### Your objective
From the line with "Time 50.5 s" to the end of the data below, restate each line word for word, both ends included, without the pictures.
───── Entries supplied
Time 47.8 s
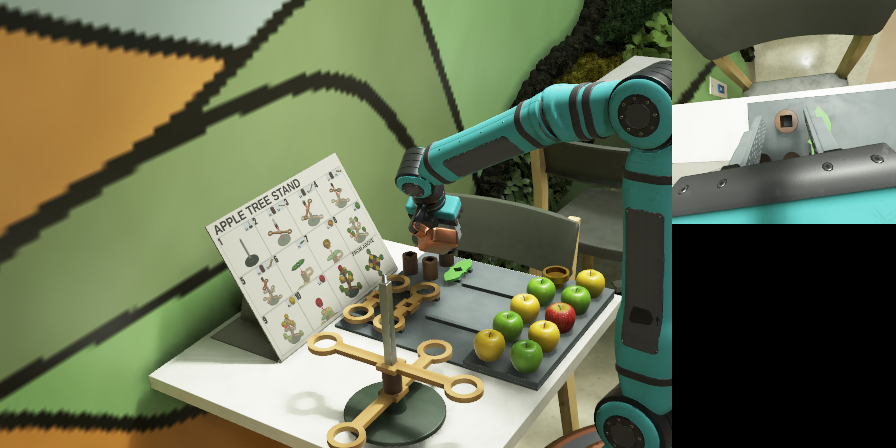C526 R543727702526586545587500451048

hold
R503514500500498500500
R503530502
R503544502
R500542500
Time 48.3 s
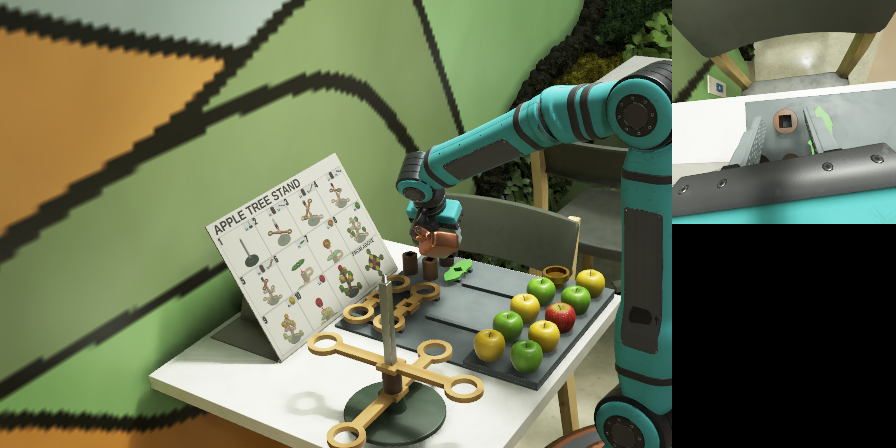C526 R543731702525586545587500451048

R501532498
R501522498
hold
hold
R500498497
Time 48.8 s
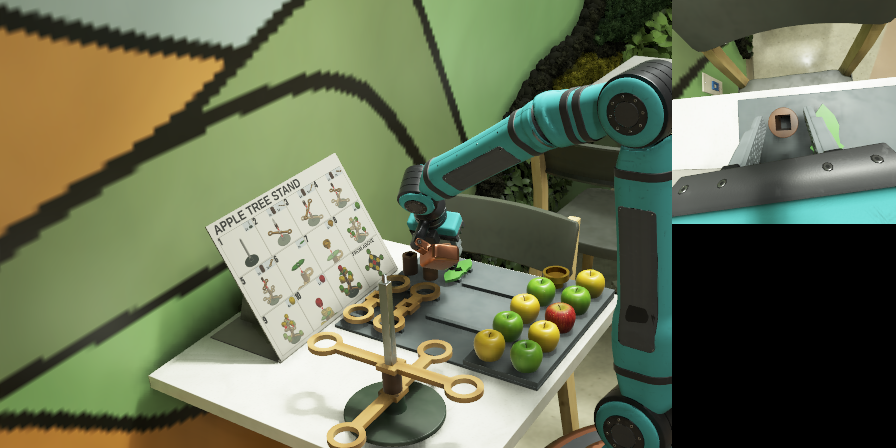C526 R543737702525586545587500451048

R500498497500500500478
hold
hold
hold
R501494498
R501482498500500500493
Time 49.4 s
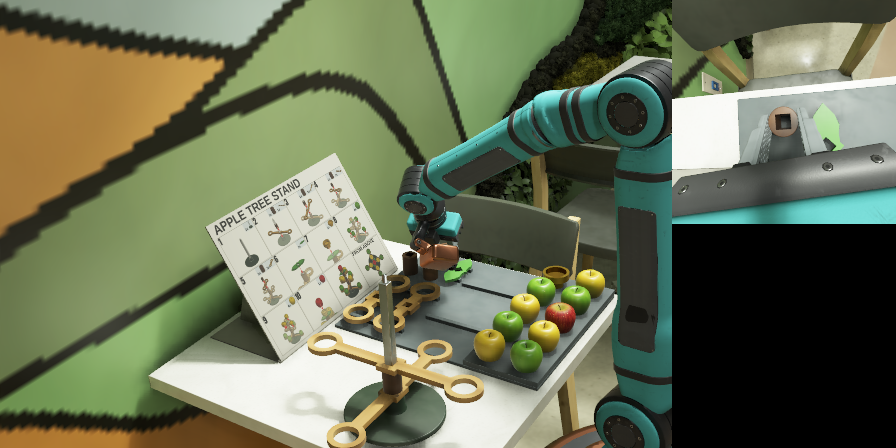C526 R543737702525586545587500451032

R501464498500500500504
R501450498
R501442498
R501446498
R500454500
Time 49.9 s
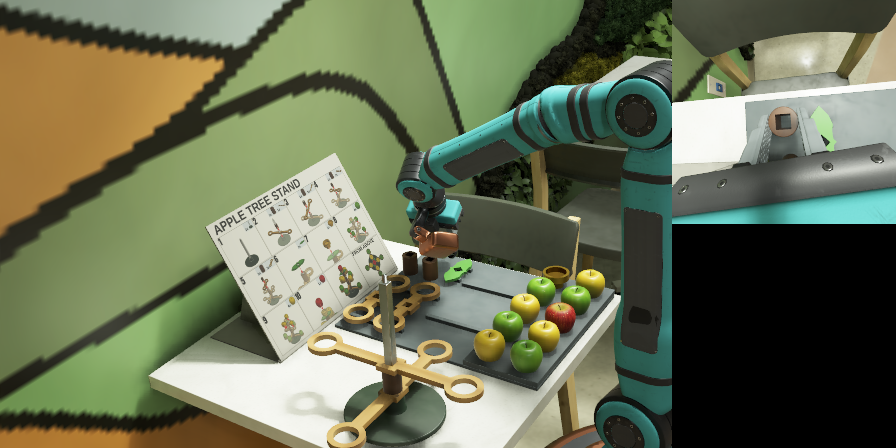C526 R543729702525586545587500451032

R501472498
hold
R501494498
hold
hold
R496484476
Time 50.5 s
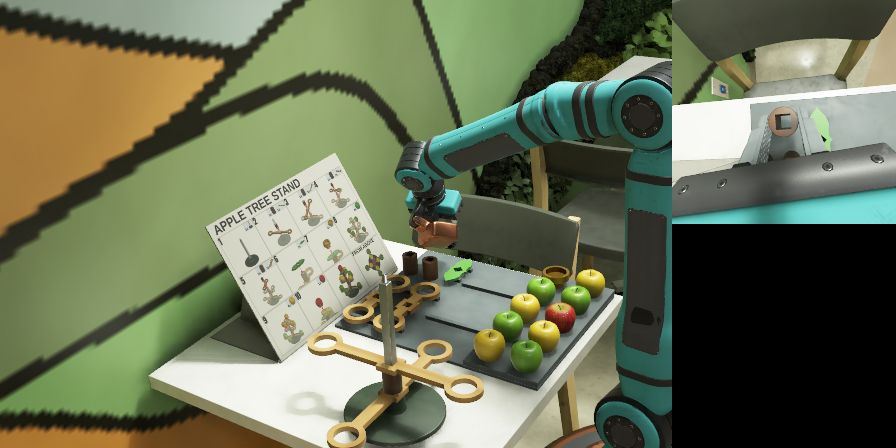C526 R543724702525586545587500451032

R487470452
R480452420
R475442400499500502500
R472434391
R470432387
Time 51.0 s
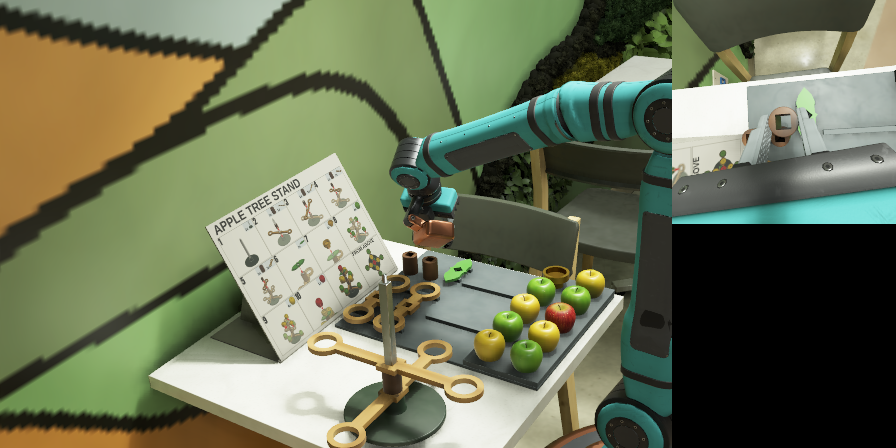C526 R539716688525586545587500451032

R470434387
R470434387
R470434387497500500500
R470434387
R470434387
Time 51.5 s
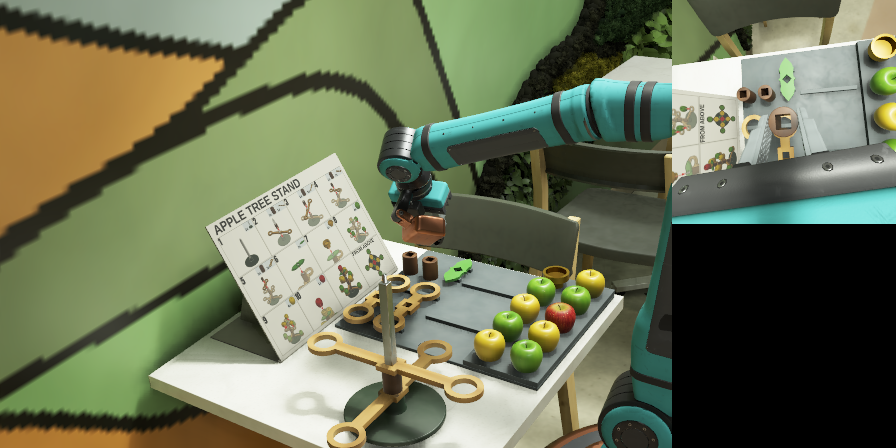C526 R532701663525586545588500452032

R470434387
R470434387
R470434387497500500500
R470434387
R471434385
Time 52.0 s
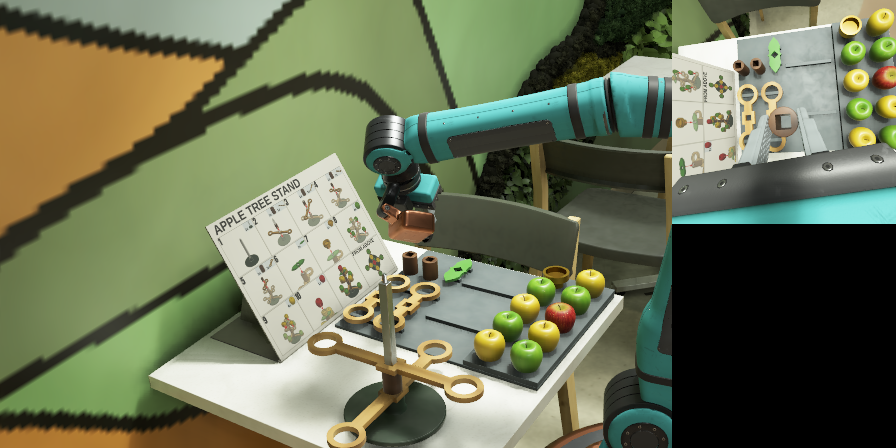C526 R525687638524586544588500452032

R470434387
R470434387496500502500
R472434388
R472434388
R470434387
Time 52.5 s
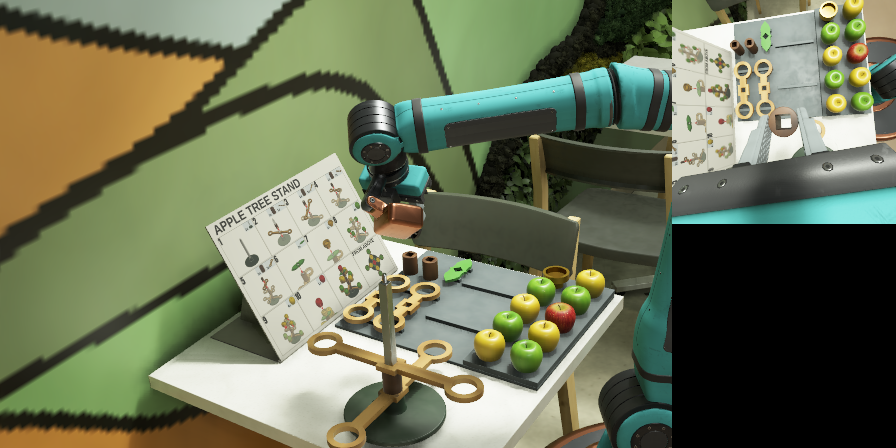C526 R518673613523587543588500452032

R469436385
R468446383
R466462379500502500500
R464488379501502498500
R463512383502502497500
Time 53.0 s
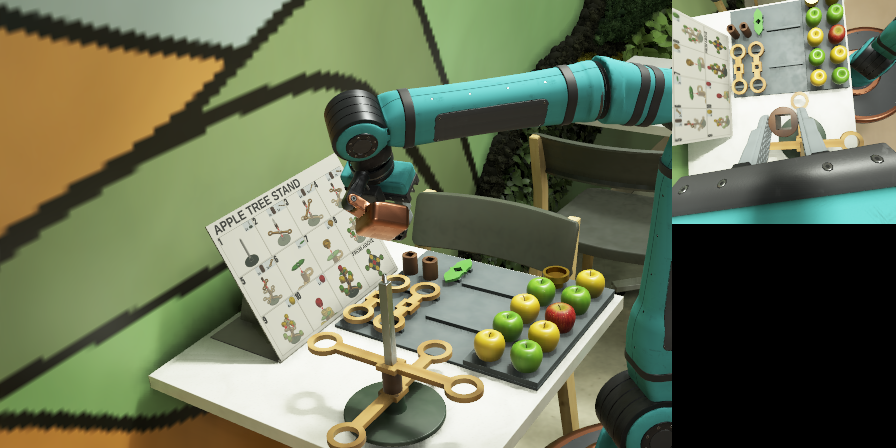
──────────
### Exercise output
Time 50.5 s
C526 R543724702525586545587500451032

R487470452
R480452420
R475442400499500502500
R472434391
R470432387
Time 51.0 s
C526 R539716688525586545587500451032

R470434387
R470434387
R470434387497500500500
R470434387
R470434387
Time 51.5 s
C526 R532701663525586545588500452032

R470434387
R470434387
R470434387497500500500
R470434387
R471434385
Time 52.0 s
C526 R525687638524586544588500452032

R470434387
R470434387496500502500
R472434388
R472434388
R470434387
Time 52.5 s
C526 R518673613523587543588500452032

R469436385
R468446383
R466462379500502500500
R464488379501502498500
R463512383502502497500
Time 53.0 s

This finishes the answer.